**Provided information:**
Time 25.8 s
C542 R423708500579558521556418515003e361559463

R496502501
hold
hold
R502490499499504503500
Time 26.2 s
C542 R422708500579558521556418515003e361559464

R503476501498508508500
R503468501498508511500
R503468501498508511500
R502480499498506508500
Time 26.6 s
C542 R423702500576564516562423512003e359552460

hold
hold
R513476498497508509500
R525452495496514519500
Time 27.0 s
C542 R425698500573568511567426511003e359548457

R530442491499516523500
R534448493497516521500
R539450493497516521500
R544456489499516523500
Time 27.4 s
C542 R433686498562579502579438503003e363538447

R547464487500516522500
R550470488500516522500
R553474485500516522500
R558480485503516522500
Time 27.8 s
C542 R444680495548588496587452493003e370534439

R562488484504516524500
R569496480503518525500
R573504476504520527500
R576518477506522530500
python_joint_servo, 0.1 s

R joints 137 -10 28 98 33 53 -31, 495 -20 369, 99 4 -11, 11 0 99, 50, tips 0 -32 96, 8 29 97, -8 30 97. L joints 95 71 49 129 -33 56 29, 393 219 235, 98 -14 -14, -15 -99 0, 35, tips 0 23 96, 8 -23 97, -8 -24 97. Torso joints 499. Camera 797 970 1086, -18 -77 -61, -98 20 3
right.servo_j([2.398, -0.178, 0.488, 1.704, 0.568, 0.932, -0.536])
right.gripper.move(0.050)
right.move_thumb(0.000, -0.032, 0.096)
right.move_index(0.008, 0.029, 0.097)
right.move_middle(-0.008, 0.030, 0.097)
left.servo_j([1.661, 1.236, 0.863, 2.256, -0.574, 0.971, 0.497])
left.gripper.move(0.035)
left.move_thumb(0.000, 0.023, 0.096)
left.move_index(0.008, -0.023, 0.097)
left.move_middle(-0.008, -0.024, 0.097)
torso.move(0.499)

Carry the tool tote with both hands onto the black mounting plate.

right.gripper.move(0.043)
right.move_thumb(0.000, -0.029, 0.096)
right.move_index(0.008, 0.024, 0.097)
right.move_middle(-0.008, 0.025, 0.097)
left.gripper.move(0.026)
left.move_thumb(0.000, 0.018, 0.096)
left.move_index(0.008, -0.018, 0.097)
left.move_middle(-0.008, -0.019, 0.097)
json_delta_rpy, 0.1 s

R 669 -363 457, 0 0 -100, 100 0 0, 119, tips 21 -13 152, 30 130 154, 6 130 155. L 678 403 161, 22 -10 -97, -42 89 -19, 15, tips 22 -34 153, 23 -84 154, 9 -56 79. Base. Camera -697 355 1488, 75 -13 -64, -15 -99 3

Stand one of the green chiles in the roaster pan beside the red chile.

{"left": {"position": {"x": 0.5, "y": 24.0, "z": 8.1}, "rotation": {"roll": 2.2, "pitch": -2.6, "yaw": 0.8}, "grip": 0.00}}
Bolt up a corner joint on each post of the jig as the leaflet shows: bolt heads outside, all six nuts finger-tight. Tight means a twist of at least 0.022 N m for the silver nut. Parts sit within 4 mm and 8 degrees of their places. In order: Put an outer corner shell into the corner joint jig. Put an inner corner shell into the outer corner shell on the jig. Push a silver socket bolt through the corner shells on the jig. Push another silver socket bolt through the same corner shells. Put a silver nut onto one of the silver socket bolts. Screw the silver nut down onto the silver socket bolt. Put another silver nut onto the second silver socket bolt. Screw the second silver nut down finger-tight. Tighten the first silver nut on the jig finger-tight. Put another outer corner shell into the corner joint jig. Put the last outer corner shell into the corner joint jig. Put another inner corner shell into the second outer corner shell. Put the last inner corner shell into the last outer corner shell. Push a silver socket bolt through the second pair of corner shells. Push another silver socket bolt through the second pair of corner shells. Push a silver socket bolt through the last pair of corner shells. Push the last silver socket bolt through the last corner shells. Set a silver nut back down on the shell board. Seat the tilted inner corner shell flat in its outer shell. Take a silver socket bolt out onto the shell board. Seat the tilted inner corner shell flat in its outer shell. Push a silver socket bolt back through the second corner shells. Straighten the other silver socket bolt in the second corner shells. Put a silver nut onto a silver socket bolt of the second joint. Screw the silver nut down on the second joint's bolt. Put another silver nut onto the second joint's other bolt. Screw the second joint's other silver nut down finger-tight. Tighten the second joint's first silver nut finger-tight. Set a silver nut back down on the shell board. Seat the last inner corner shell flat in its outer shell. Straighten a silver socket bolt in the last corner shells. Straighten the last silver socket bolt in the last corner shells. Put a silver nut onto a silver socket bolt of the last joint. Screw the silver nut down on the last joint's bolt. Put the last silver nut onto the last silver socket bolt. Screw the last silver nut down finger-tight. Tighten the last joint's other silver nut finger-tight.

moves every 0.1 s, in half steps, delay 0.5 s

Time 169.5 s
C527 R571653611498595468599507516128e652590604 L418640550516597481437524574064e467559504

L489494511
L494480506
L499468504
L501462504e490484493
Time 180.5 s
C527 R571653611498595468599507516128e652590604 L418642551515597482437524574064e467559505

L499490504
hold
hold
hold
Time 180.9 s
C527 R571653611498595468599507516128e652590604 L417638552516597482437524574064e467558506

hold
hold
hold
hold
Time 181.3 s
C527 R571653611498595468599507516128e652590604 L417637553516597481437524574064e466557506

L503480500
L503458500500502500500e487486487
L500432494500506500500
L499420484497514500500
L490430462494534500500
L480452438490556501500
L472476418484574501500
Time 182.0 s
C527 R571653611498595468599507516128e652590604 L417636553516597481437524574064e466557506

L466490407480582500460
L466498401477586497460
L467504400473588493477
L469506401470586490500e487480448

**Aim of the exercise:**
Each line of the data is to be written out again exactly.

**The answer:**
Time 25.8 s
C542 R423708500579558521556418515003e361559463

R496502501
hold
hold
R502490499499504503500
Time 26.2 s
C542 R422708500579558521556418515003e361559464

R503476501498508508500
R503468501498508511500
R503468501498508511500
R502480499498506508500
Time 26.6 s
C542 R423702500576564516562423512003e359552460

hold
hold
R513476498497508509500
R525452495496514519500
Time 27.0 s
C542 R425698500573568511567426511003e359548457

R530442491499516523500
R534448493497516521500
R539450493497516521500
R544456489499516523500
Time 27.4 s
C542 R433686498562579502579438503003e363538447

R547464487500516522500
R550470488500516522500
R553474485500516522500
R558480485503516522500
Time 27.8 s
C542 R444680495548588496587452493003e370534439

R562488484504516524500
R569496480503518525500
R573504476504520527500
R576518477506522530500
python_joint_servo, 0.1 s

R joints 137 -10 28 98 33 53 -31, 495 -20 369, 99 4 -11, 11 0 99, 50, tips 0 -32 96, 8 29 97, -8 30 97. L joints 95 71 49 129 -33 56 29, 393 219 235, 98 -14 -14, -15 -99 0, 35, tips 0 23 96, 8 -23 97, -8 -24 97. Torso joints 499. Camera 797 970 1086, -18 -77 -61, -98 20 3
right.servo_j([2.398, -0.178, 0.488, 1.704, 0.568, 0.932, -0.536])
right.gripper.move(0.050)
right.move_thumb(0.000, -0.032, 0.096)
right.move_index(0.008, 0.029, 0.097)
right.move_middle(-0.008, 0.030, 0.097)
left.servo_j([1.661, 1.236, 0.863, 2.256, -0.574, 0.971, 0.497])
left.gripper.move(0.035)
left.move_thumb(0.000, 0.023, 0.096)
left.move_index(0.008, -0.023, 0.097)
left.move_middle(-0.008, -0.024, 0.097)
torso.move(0.499)

Carry the tool tote with both hands onto the black mounting plate.

right.gripper.move(0.043)
right.move_thumb(0.000, -0.029, 0.096)
right.move_index(0.008, 0.024, 0.097)
right.move_middle(-0.008, 0.025, 0.097)
left.gripper.move(0.026)
left.move_thumb(0.000, 0.018, 0.096)
left.move_index(0.008, -0.018, 0.097)
left.move_middle(-0.008, -0.019, 0.097)
json_delta_rpy, 0.1 s

R 669 -363 457, 0 0 -100, 100 0 0, 119, tips 21 -13 152, 30 130 154, 6 130 155. L 678 403 161, 22 -10 -97, -42 89 -19, 15, tips 22 -34 153, 23 -84 154, 9 -56 79. Base. Camera -697 355 1488, 75 -13 -64, -15 -99 3

Stand one of the green chiles in the roaster pan beside the red chile.

{"left": {"position": {"x": 0.5, "y": 24.0, "z": 8.1}, "rotation": {"roll": 2.2, "pitch": -2.6, "yaw": 0.8}, "grip": 0.00}}
Bolt up a corner joint on each post of the jig as the leaflet shows: bolt heads outside, all six nuts finger-tight. Tight means a twist of at least 0.022 N m for the silver nut. Parts sit within 4 mm and 8 degrees of their places. In order: Put an outer corner shell into the corner joint jig. Put an inner corner shell into the outer corner shell on the jig. Push a silver socket bolt through the corner shells on the jig. Push another silver socket bolt through the same corner shells. Put a silver nut onto one of the silver socket bolts. Screw the silver nut down onto the silver socket bolt. Put another silver nut onto the second silver socket bolt. Screw the second silver nut down finger-tight. Tighten the first silver nut on the jig finger-tight. Put another outer corner shell into the corner joint jig. Put the last outer corner shell into the corner joint jig. Put another inner corner shell into the second outer corner shell. Put the last inner corner shell into the last outer corner shell. Push a silver socket bolt through the second pair of corner shells. Push another silver socket bolt through the second pair of corner shells. Push a silver socket bolt through the last pair of corner shells. Push the last silver socket bolt through the last corner shells. Set a silver nut back down on the shell board. Seat the tilted inner corner shell flat in its outer shell. Take a silver socket bolt out onto the shell board. Seat the tilted inner corner shell flat in its outer shell. Push a silver socket bolt back through the second corner shells. Straighten the other silver socket bolt in the second corner shells. Put a silver nut onto a silver socket bolt of the second joint. Screw the silver nut down on the second joint's bolt. Put another silver nut onto the second joint's other bolt. Screw the second joint's other silver nut down finger-tight. Tighten the second joint's first silver nut finger-tight. Set a silver nut back down on the shell board. Seat the last inner corner shell flat in its outer shell. Straighten a silver socket bolt in the last corner shells. Straighten the last silver socket bolt in the last corner shells. Put a silver nut onto a silver socket bolt of the last joint. Screw the silver nut down on the last joint's bolt. Put the last silver nut onto the last silver socket bolt. Screw the last silver nut down finger-tight. Tighten the last joint's other silver nut finger-tight.

moves every 0.1 s, in half steps, delay 0.5 s

Time 169.5 s
C527 R571653611498595468599507516128e652590604 L418640550516597481437524574064e467559504

L489494511
L494480506
L499468504
L501462504e490484493
Time 180.5 s
C527 R571653611498595468599507516128e652590604 L418642551515597482437524574064e467559505

L499490504
hold
hold
hold
Time 180.9 s
C527 R571653611498595468599507516128e652590604 L417638552516597482437524574064e467558506

hold
hold
hold
hold
Time 181.3 s
C527 R571653611498595468599507516128e652590604 L417637553516597481437524574064e466557506

L503480500
L503458500500502500500e487486487
L500432494500506500500
L499420484497514500500
L490430462494534500500
L480452438490556501500
L472476418484574501500
Time 182.0 s
C527 R571653611498595468599507516128e652590604 L417636553516597481437524574064e466557506

L466490407480582500460
L466498401477586497460
L467504400473588493477
L469506401470586490500e487480448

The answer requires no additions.